In order to visualise this, I will need to extract the average yearly temperature data for all cities in the city_data database. I can use the following SQL query to do this:
--SQL Query #4
SELECT *
FROM city_data
This query returned 70,792 results, which I downloaded to a CSV file. The first 6 rows are shown below.
| year | city | country | avg_temp |
|---|---|---|---|
| 1849 | Abidjan | Côte D’Ivoire | 25.58 |
| 1850 | Abidjan | Côte D’Ivoire | 25.52 |
| 1851 | Abidjan | Côte D’Ivoire | 25.67 |
| 1852 | Abidjan | Côte D’Ivoire | NA |
| 1853 | Abidjan | Côte D’Ivoire | NA |
| 1854 | Abidjan | Côte D’Ivoire | NA |
For this analysis, I want to compare each city in the cities table against the global average. Therefore, instead of unioning the cities data with the global data, I am going to perform an inner join, so that the temperature statistics for the city and the global average sit side by side. I chose an inner join as I only want to keep records where we have a value for both the city and the global average.
temps_all <- cities %>%
inner_join(select(global,
year,
global_avg_temp = avg_temp))
Now let’s add some custom calculations to this data set:
temps_all <- temps_all %>%
arrange(country, city, year) %>%
group_by(country, city) %>%
mutate(diff = avg_temp - global_avg_temp,
temp_10ya = rollmean(x = avg_temp,
k = 10,
fill = NA,
align = "right"),
global_temp_10ya = rollmean(x = global_avg_temp,
k = 10,
fill = NA,
align = "right"),
diff_10ya = temp_10ya - global_temp_10ya)
kable(head(temps_all,10),
caption = "Average yearly temperatures for individual cities and the global average")
| year | city | country | avg_temp | global_avg_temp | diff | temp_10ya | global_temp_10ya | diff_10ya |
|---|---|---|---|---|---|---|---|---|
| 1833 | Kabul | Afghanistan | 13.91 | 8.01 | 5.90 | NA | NA | NA |
| 1834 | Kabul | Afghanistan | 13.91 | 8.15 | 5.76 | NA | NA | NA |
| 1835 | Kabul | Afghanistan | 14.71 | 7.39 | 7.32 | NA | NA | NA |
| 1836 | Kabul | Afghanistan | NA | 7.70 | NA | NA | NA | NA |
| 1837 | Kabul | Afghanistan | 15.47 | 7.38 | 8.09 | NA | NA | NA |
| 1838 | Kabul | Afghanistan | 18.50 | 7.51 | 10.99 | NA | NA | NA |
| 1839 | Kabul | Afghanistan | NA | 7.63 | NA | NA | NA | NA |
| 1840 | Kabul | Afghanistan | 13.70 | 7.80 | 5.90 | NA | NA | NA |
| 1841 | Kabul | Afghanistan | 14.17 | 7.69 | 6.48 | NA | NA | NA |
| 1842 | Kabul | Afghanistan | 15.37 | 8.02 | 7.35 | NA | 7.728 | NA |
To create the visuals for this secondary analysis, I am going to use Tableau, which is a visualisation tool that I am more familiar with. You can view the original visualisation here.

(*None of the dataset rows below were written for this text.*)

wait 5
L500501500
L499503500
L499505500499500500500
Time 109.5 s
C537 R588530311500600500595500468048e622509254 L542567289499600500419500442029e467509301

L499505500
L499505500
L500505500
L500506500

Tableau visualisation: Explore Weather Trends
There are many more cities with an average yearly temperature that is higher than the global average, than there are cities with an average yearly temperature that is lower than the global average. I was a little surprised by this at first. I expected that there would be more of a balance of cities falling either side of the global average. Upon reflection, however, I realised that having a sample made up only of major cities is not representative of the Earth as a whole. By their nature, cities are on land, so none of the data points come from the oceans, where temperatures may be cooler. Also, due to something called the “urban heat island” effect, urban areas in general tend to be hotter than non-urban areas.